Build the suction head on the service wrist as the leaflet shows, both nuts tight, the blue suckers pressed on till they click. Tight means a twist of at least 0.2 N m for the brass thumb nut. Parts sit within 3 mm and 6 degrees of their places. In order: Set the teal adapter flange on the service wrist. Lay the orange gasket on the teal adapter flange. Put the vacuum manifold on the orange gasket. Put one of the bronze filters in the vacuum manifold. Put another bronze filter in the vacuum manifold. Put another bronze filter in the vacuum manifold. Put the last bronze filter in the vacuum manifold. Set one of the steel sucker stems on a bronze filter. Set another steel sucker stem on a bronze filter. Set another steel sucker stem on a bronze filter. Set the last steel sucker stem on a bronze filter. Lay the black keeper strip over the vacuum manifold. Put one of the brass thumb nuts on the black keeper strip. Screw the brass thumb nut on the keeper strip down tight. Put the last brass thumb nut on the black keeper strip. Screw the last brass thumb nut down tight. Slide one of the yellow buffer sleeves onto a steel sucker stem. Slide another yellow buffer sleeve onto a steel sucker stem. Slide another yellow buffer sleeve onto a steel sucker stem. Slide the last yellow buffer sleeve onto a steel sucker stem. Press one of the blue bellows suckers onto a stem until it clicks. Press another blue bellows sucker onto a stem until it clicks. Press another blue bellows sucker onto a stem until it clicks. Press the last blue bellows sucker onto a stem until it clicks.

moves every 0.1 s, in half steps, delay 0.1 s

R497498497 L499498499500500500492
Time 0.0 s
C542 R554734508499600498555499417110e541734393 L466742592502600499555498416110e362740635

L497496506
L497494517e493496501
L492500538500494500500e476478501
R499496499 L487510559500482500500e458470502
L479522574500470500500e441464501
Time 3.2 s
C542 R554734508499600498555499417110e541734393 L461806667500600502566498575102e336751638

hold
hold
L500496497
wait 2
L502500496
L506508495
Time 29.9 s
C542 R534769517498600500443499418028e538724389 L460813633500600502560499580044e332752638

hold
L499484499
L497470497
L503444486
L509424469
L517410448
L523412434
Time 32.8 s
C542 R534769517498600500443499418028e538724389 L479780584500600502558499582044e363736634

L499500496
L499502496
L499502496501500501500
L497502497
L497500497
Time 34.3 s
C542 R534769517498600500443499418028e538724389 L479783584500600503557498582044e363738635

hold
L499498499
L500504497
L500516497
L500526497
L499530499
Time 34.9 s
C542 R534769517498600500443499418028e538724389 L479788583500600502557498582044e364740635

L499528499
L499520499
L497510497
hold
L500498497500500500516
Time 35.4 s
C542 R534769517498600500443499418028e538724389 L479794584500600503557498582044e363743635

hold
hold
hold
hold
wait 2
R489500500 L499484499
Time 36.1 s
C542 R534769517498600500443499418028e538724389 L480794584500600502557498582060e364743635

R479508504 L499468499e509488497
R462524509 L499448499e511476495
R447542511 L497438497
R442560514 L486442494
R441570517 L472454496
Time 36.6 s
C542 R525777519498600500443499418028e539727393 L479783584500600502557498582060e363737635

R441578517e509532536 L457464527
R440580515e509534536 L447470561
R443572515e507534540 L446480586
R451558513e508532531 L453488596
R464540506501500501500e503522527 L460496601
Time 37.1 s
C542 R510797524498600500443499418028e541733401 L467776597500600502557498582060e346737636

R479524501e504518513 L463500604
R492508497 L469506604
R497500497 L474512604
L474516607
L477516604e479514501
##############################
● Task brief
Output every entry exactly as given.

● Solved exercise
Build the suction head on the service wrist as the leaflet shows, both nuts tight, the blue suckers pressed on till they click. Tight means a twist of at least 0.2 N m for the brass thumb nut. Parts sit within 3 mm and 6 degrees of their places. In order: Set the teal adapter flange on the service wrist. Lay the orange gasket on the teal adapter flange. Put the vacuum manifold on the orange gasket. Put one of the bronze filters in the vacuum manifold. Put another bronze filter in the vacuum manifold. Put another bronze filter in the vacuum manifold. Put the last bronze filter in the vacuum manifold. Set one of the steel sucker stems on a bronze filter. Set another steel sucker stem on a bronze filter. Set another steel sucker stem on a bronze filter. Set the last steel sucker stem on a bronze filter. Lay the black keeper strip over the vacuum manifold. Put one of the brass thumb nuts on the black keeper strip. Screw the brass thumb nut on the keeper strip down tight. Put the last brass thumb nut on the black keeper strip. Screw the last brass thumb nut down tight. Slide one of the yellow buffer sleeves onto a steel sucker stem. Slide another yellow buffer sleeve onto a steel sucker stem. Slide another yellow buffer sleeve onto a steel sucker stem. Slide the last yellow buffer sleeve onto a steel sucker stem. Press one of the blue bellows suckers onto a stem until it clicks. Press another blue bellows sucker onto a stem until it clicks. Press another blue bellows sucker onto a stem until it clicks. Press the last blue bellows sucker onto a stem until it clicks.

moves every 0.1 s, in half steps, delay 0.1 s

R497498497 L499498499500500500492
Time 0.0 s
C542 R554734508499600498555499417110e541734393 L466742592502600499555498416110e362740635

L497496506
L497494517e493496501
L492500538500494500500e476478501
R499496499 L487510559500482500500e458470502
L479522574500470500500e441464501
Time 3.2 s
C542 R554734508499600498555499417110e541734393 L461806667500600502566498575102e336751638

hold
hold
L500496497
wait 2
L502500496
L506508495
Time 29.9 s
C542 R534769517498600500443499418028e538724389 L460813633500600502560499580044e332752638

hold
L499484499
L497470497
L503444486
L509424469
L517410448
L523412434
Time 32.8 s
C542 R534769517498600500443499418028e538724389 L479780584500600502558499582044e363736634

L499500496
L499502496
L499502496501500501500
L497502497
L497500497
Time 34.3 s
C542 R534769517498600500443499418028e538724389 L479783584500600503557498582044e363738635

hold
L499498499
L500504497
L500516497
L500526497
L499530499
Time 34.9 s
C542 R534769517498600500443499418028e538724389 L479788583500600502557498582044e364740635

L499528499
L499520499
L497510497
hold
L500498497500500500516
Time 35.4 s
C542 R534769517498600500443499418028e538724389 L479794584500600503557498582044e363743635

hold
hold
hold
hold
wait 2
R489500500 L499484499
Time 36.1 s
C542 R534769517498600500443499418028e538724389 L480794584500600502557498582060e364743635

R479508504 L499468499e509488497
R462524509 L499448499e511476495
R447542511 L497438497
R442560514 L486442494
R441570517 L472454496
Time 36.6 s
C542 R525777519498600500443499418028e539727393 L479783584500600502557498582060e363737635

R441578517e509532536 L457464527
R440580515e509534536 L447470561
R443572515e507534540 L446480586
R451558513e508532531 L453488596
R464540506501500501500e503522527 L460496601
Time 37.1 s
C542 R510797524498600500443499418028e541733401 L467776597500600502557498582060e346737636

R479524501e504518513 L463500604
R492508497 L469506604
R497500497 L474512604
L474516607
L477516604e479514501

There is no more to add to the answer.